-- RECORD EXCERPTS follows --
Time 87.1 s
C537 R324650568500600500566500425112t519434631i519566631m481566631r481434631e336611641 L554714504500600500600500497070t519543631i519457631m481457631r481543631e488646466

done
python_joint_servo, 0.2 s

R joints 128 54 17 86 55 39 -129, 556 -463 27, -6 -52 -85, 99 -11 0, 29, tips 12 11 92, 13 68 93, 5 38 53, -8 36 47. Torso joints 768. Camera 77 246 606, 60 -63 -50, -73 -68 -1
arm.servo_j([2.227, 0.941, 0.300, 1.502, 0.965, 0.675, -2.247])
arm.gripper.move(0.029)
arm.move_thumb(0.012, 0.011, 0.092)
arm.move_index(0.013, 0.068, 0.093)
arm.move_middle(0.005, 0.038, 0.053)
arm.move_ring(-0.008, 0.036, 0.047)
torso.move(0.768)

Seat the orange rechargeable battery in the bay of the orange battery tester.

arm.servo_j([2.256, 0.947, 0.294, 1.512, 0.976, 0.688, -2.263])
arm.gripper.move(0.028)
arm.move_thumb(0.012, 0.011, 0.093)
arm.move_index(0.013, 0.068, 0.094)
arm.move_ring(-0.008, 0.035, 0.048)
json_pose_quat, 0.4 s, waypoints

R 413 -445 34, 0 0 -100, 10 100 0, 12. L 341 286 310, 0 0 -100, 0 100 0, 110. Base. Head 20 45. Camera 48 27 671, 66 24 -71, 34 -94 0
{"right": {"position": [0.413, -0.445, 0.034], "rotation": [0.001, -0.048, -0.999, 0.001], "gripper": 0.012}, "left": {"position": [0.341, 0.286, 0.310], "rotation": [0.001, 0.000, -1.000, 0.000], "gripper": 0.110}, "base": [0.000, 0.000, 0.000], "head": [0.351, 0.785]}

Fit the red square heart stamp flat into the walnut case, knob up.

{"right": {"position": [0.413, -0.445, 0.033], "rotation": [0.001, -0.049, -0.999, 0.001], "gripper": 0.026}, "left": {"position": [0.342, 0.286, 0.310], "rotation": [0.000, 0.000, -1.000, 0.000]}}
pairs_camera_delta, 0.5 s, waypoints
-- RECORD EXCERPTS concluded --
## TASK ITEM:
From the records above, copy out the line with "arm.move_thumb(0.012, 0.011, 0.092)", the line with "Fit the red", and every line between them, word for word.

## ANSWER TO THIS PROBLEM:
arm.move_thumb(0.012, 0.011, 0.092)
arm.move_index(0.013, 0.068, 0.093)
arm.move_middle(0.005, 0.038, 0.053)
arm.move_ring(-0.008, 0.036, 0.047)
torso.move(0.768)

Seat the orange rechargeable battery in the bay of the orange battery tester.

arm.servo_j([2.256, 0.947, 0.294, 1.512, 0.976, 0.688, -2.263])
arm.gripper.move(0.028)
arm.move_thumb(0.012, 0.011, 0.093)
arm.move_index(0.013, 0.068, 0.094)
arm.move_ring(-0.008, 0.035, 0.048)
json_pose_quat, 0.4 s, waypoints

R 413 -445 34, 0 0 -100, 10 100 0, 12. L 341 286 310, 0 0 -100, 0 100 0, 110. Base. Head 20 45. Camera 48 27 671, 66 24 -71, 34 -94 0
{"right": {"position": [0.413, -0.445, 0.034], "rotation": [0.001, -0.048, -0.999, 0.001], "gripper": 0.012}, "left": {"position": [0.341, 0.286, 0.310], "rotation": [0.001, 0.000, -1.000, 0.000], "gripper": 0.110}, "base": [0.000, 0.000, 0.000], "head": [0.351, 0.785]}

Fit the red square heart stamp flat into the walnut case, knob up.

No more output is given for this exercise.